Their club-level battles between Manchester City and Arsenal have defined recent Premier League title races. Now, with a World Cup knockout round on the line, both players carry the weight of their nations. But for crypto markets, the real story is what happens off the pitch: Haaland’s NFT trading activity on Sorare has been climbing as the tournament progresses.
The $678K card and Sorare’s Haaland economy
A rare Haaland NFT card on Sorare, the Ethereum-based fantasy football platform, previously sold for 265.1 ETH. At the time of that 2022 sale, that translated to roughly $678K to $750K, depending on the exact moment of the transaction.
Sorare operates on Ethereum’s blockchain, meaning every Haaland card transaction is verifiable on-chain. The platform has built an entire ecosystem around athlete-linked digital collectibles, and Haaland sits comfortably at the top of the food chain in terms of valuation and trading volume.
Recent trading activity on Sorare suggests exactly that pattern is playing out ahead of the Norway-Brazil match. Social media buzz around the rivalry has intensified, and with it, short-term speculative interest in Haaland’s digital collectibles.
Gabriel’s crypto footprint: basically nonexistent
On the other side of this equation, Gabriel Magalhaes has negligible documented associations with the crypto or NFT world. His Sorare cards exist, as they do for most professional footballers on the platform, but he hasn’t cultivated the same kind of digital asset presence that Haaland commands.
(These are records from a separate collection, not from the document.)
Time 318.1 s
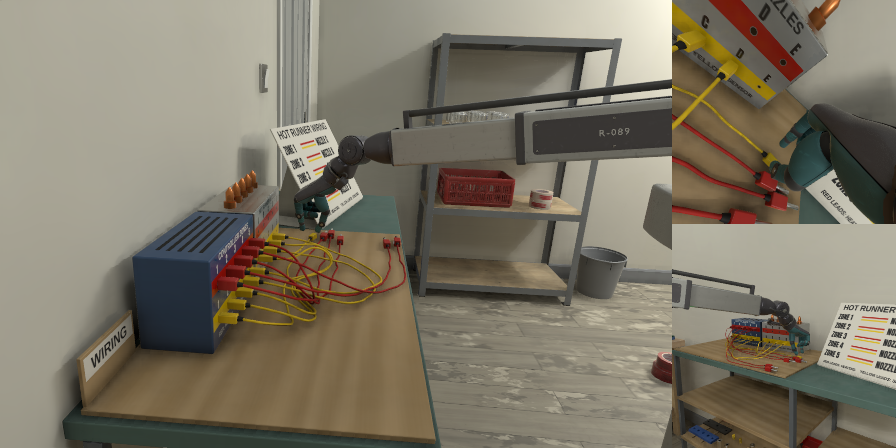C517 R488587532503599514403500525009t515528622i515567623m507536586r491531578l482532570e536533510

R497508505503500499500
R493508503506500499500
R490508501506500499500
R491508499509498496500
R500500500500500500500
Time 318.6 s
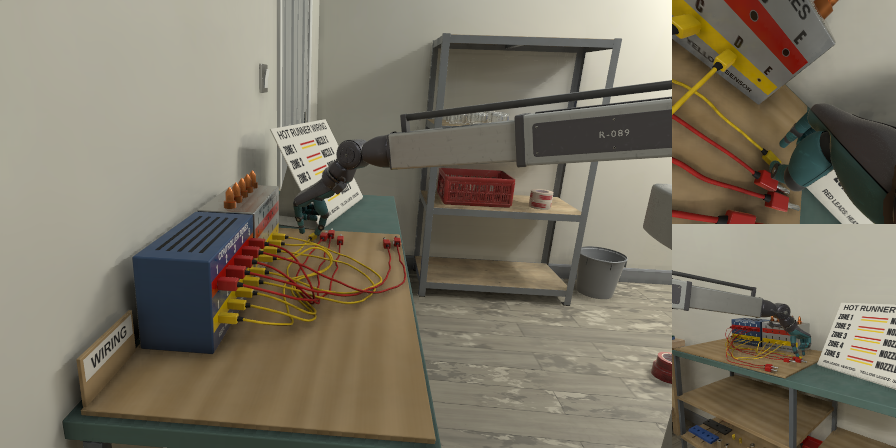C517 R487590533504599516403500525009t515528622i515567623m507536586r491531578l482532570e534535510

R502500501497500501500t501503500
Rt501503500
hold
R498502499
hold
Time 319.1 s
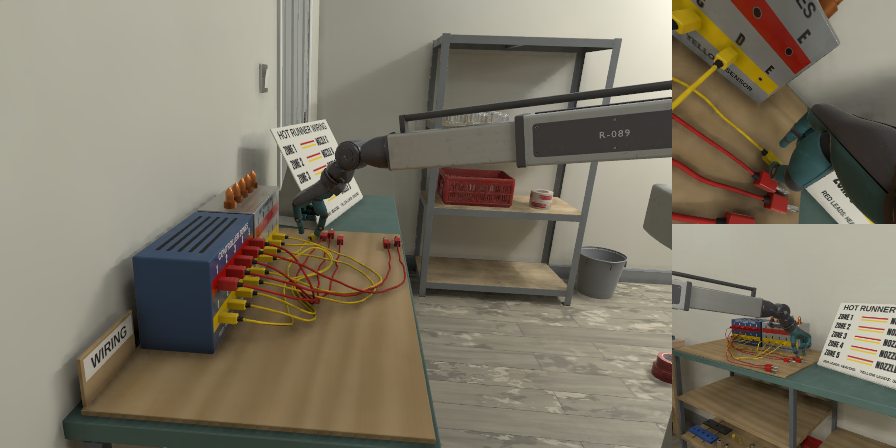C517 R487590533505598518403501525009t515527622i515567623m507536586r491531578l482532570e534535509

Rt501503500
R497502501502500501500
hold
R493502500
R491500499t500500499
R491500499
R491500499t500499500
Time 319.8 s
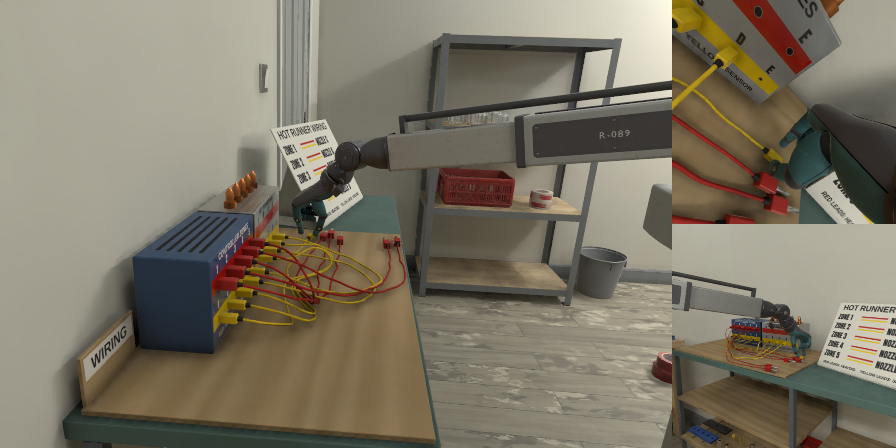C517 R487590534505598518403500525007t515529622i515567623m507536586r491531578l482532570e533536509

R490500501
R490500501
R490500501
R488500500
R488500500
Norway, for its part, has yet to establish any official blockchain sponsorships or fan tokens as of mid-2026. No national team token on Chiliz, no partnership with a Web3 platform. When there’s no official national team token to absorb speculative demand, the energy flows toward individual player collectibles instead. Haaland’s Sorare cards become the de facto way to get exposure to Norway’s World Cup run.
What major sporting events do to athlete NFTs
The 2022 World Cup in Qatar saw similar dynamics play out across Sorare and other platforms. Breakout performers saw their card values surge, sometimes doubling or tripling in the span of a single match.
The Sorare platform specifically benefits from these moments because its fantasy game mechanic gives collectors a functional reason to acquire cards beyond pure speculation. If you want Haaland in your fantasy lineup for the Brazil match, you need to buy or already hold his card. That creates organic demand layered on top of speculative demand.
What this means for investors
Sorare remains the dominant platform for football NFTs, but it operates in a broader digital collectibles market that includes NBA Top Shot, NFL All Day, and various newer entrants. How Sorare’s trading volumes perform during this World Cup will be a useful benchmark for the entire sports NFT vertical heading into the second half of 2026.
One risk worth flagging: ETH price volatility adds a second layer of uncertainty to NFT valuations. A Haaland card worth 265 ETH means very different things at $2,500 per ETH versus $4,000 per ETH. Investors in sports NFTs are effectively carrying dual exposure, to the athlete’s performance narrative and to Ethereum’s price action, whether they realize it or not.